A review by akemi_666
The Sheep Look Up by John Brunner

4.0

One of the saddest books I've ever read.

While there are plenty of books, films, and games that depict the fallout of environmental devastation, there are fewer that depict the apocalypse itself. Perhaps because we're already living it. A world where the people who have poisoned the earth also sell the means of purification to its ruined subjects, consumer-clients who must protect what little space they can afford amidst dust storms, undrinkable water, and toxic foods. As the state rescinds social welfare and colludes with corporate interests, freedom shrinks to the level of the individual, to biopolitical self-management. Modulations through cycles of devastation and alleviation, without the possibility of restoration.

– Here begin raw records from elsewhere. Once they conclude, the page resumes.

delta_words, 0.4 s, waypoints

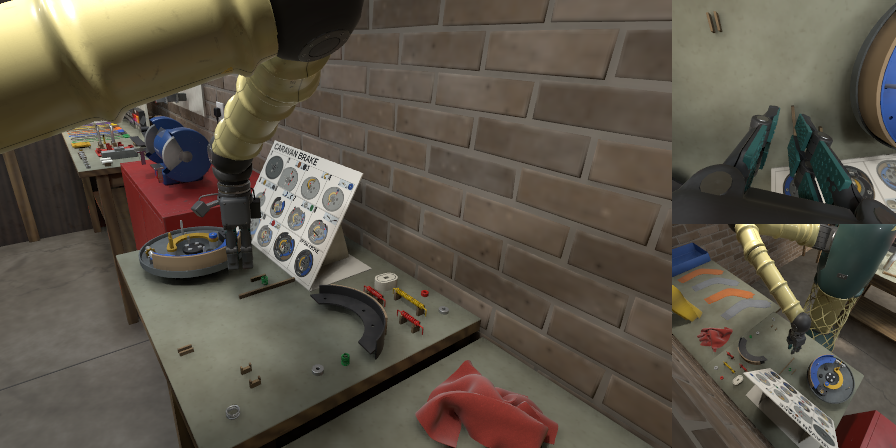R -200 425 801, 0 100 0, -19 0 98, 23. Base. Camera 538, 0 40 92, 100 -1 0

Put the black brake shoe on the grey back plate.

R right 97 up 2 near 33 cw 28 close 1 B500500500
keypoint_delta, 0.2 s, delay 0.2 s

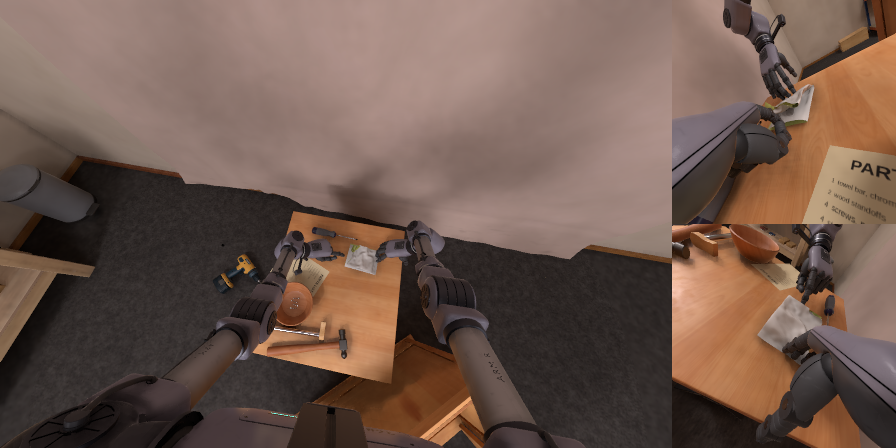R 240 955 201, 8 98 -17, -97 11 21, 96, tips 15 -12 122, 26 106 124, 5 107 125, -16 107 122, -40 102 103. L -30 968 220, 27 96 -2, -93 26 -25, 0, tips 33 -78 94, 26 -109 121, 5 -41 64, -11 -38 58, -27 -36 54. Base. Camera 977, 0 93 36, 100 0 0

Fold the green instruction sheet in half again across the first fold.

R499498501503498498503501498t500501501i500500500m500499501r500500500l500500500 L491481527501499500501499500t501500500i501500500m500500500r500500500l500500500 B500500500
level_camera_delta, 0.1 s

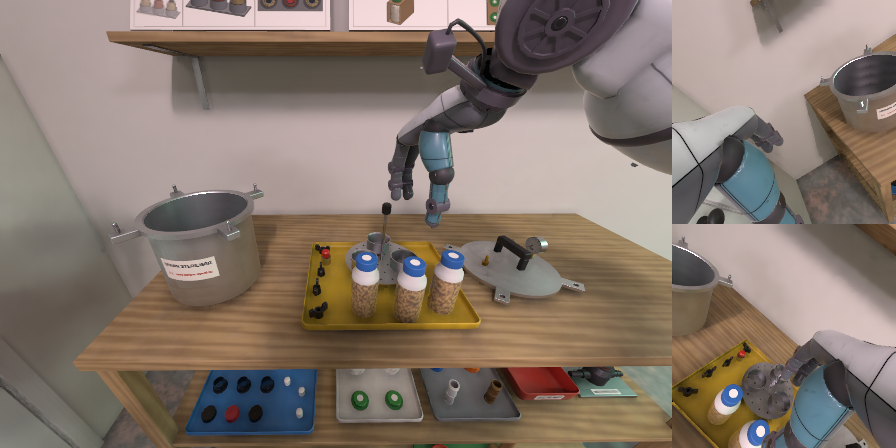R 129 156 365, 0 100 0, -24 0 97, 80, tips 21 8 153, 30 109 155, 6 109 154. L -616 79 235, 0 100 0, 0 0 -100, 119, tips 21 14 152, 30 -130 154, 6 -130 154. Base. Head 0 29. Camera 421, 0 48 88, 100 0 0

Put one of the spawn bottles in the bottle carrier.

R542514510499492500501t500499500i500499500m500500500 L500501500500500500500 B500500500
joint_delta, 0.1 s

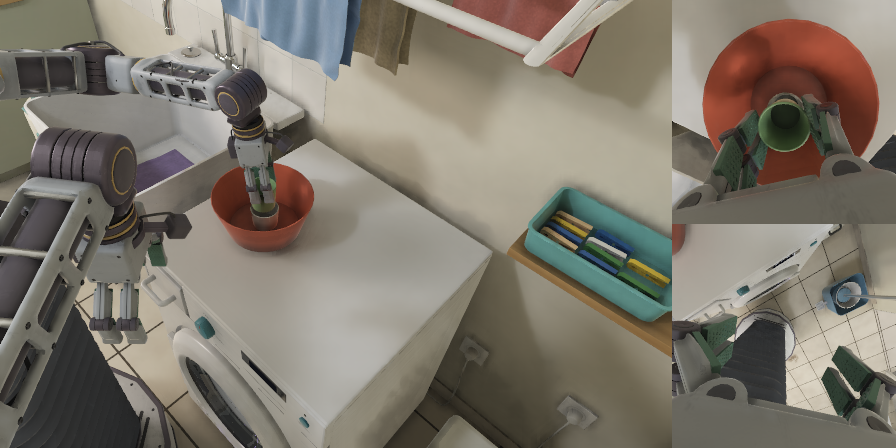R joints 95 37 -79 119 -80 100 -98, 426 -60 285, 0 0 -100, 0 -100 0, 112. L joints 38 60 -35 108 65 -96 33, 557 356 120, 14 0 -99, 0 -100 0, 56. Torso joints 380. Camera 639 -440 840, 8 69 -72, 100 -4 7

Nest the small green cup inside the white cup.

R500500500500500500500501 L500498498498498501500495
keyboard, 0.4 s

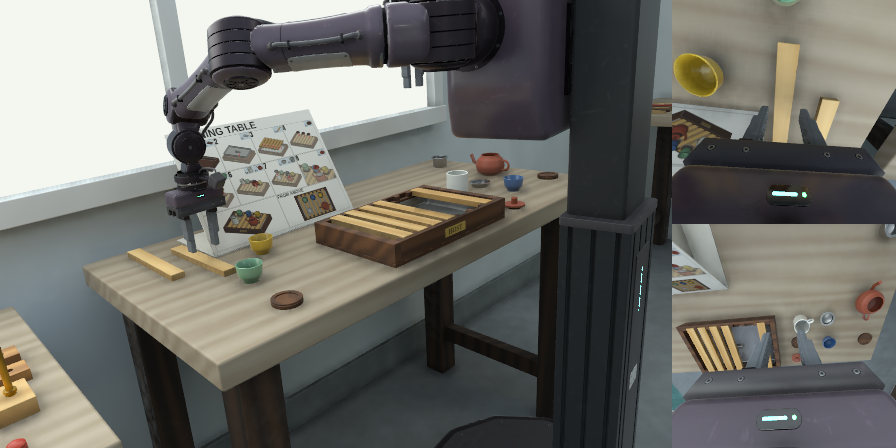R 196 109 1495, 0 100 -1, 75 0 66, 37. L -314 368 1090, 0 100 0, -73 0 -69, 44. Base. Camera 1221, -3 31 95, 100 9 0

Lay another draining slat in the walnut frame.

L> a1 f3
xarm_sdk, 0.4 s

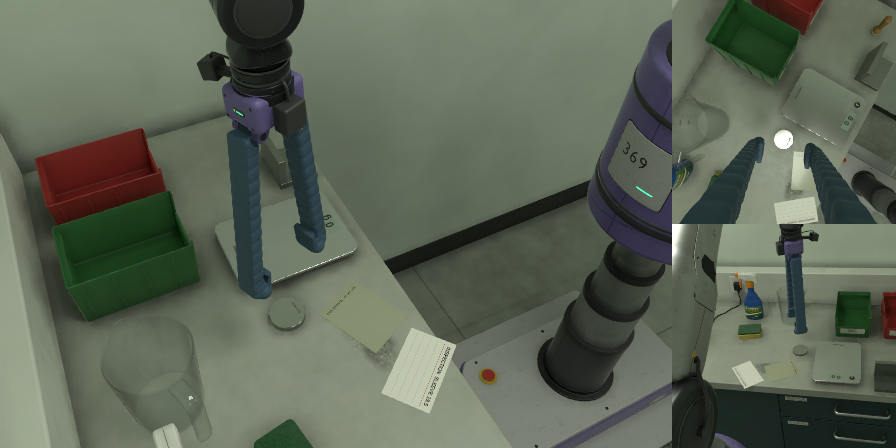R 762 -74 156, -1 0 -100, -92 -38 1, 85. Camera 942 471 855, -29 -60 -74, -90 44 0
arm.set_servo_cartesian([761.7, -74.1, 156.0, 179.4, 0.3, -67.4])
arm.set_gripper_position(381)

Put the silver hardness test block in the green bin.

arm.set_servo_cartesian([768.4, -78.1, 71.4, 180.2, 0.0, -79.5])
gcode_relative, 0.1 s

Post-anarchists try to live on the fringes of society, yet cannot escape the effects of pollution and ecological collapse. They ship worms from overseas, because the indigenous worms have died. Eco-terrorists bomb the forums of industry leaders. These leaders respond with jet fighters, shooting pacifist communities unconnected to the event, because they bear the same signifier of dissidence. Philanthropists ship food parcels to the countries they've devastated through unsustainable farming practices. The food parcels are laced with deliriants. Lumpenproletarian nihilists, with nothing left to lose, attempt to gain access to these parcels. An endless bad trip to end what began as the same. To go out in a mad rage. To rip apart a world already bifurcated and set against itself. The military open fire on them with lethal force.

I don't know how to express this feeling.

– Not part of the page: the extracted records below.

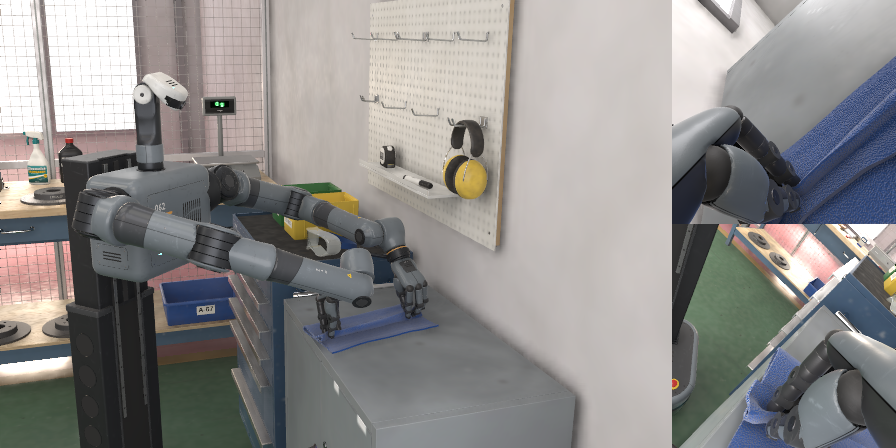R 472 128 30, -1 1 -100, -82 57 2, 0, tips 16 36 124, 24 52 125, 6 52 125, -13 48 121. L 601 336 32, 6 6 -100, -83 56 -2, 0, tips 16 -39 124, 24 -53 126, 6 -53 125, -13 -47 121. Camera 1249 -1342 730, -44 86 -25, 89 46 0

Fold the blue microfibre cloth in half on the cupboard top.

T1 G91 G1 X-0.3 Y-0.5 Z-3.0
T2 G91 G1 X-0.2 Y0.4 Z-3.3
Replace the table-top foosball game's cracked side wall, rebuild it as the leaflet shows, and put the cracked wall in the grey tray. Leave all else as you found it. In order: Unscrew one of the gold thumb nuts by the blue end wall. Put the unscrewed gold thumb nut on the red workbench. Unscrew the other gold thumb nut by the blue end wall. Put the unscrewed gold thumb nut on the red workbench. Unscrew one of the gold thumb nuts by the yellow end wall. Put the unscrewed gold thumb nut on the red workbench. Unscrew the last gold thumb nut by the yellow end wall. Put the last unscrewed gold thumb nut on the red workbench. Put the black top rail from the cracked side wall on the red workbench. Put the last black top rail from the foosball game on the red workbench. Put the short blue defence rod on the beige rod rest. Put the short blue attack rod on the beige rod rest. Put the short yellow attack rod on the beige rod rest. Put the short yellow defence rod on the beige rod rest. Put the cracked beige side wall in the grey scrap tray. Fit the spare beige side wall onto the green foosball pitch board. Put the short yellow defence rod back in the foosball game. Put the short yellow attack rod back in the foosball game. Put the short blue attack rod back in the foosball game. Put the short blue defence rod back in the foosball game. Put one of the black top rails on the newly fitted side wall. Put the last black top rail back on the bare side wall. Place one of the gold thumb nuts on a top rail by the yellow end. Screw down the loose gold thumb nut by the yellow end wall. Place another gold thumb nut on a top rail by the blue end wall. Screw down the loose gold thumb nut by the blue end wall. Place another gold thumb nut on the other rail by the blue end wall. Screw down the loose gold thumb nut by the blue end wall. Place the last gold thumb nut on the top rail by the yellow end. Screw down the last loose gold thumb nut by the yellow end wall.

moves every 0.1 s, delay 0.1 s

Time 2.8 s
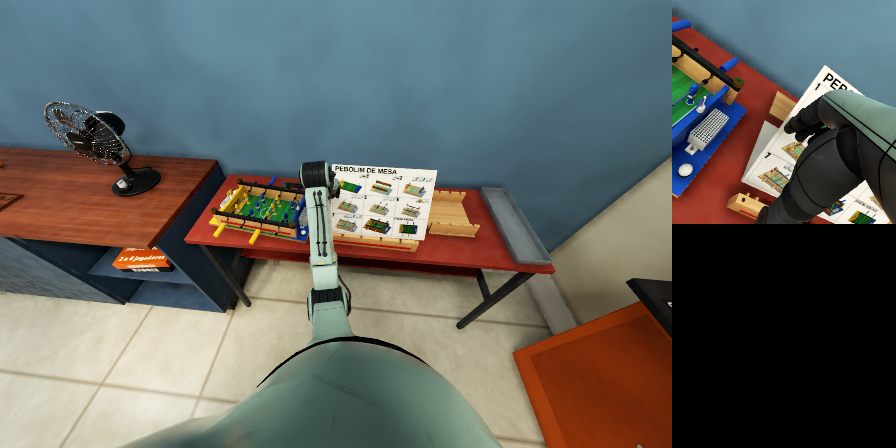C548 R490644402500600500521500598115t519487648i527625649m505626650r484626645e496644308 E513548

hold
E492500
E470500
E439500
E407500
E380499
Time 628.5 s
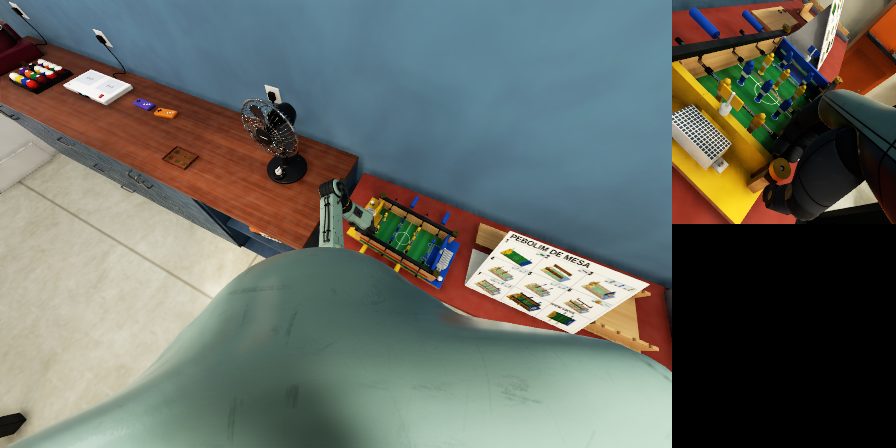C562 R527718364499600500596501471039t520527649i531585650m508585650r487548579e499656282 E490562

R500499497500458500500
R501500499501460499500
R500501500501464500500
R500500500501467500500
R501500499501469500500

There was once a sky, and stars and light. There was once water, clear and blue and green. There was once dirt, rich and fragrant. Beams of light through leaves, sparkling gold.

There was once birds.

When I went to Tokyo, you could hear them singing around the city. You couldn't see them, because they didn't exist, anymore. They cried out of speakers, tucked in concrete folds, hidden from sight. You'd remember nothing but their trace. The next day, rain poured, falling on my skin in streaks of black. It was acid.

A week later, I was in Seoul. There were days when the dust was so thick, I could barely see the horizon. I could barely see the street. Buildings rose out of the dust like giants, like there was nothing beneath them, like the earth no longer existed. I saw an endless grid of towers. They were like fingers. Reaching for a sky that strained to be blue.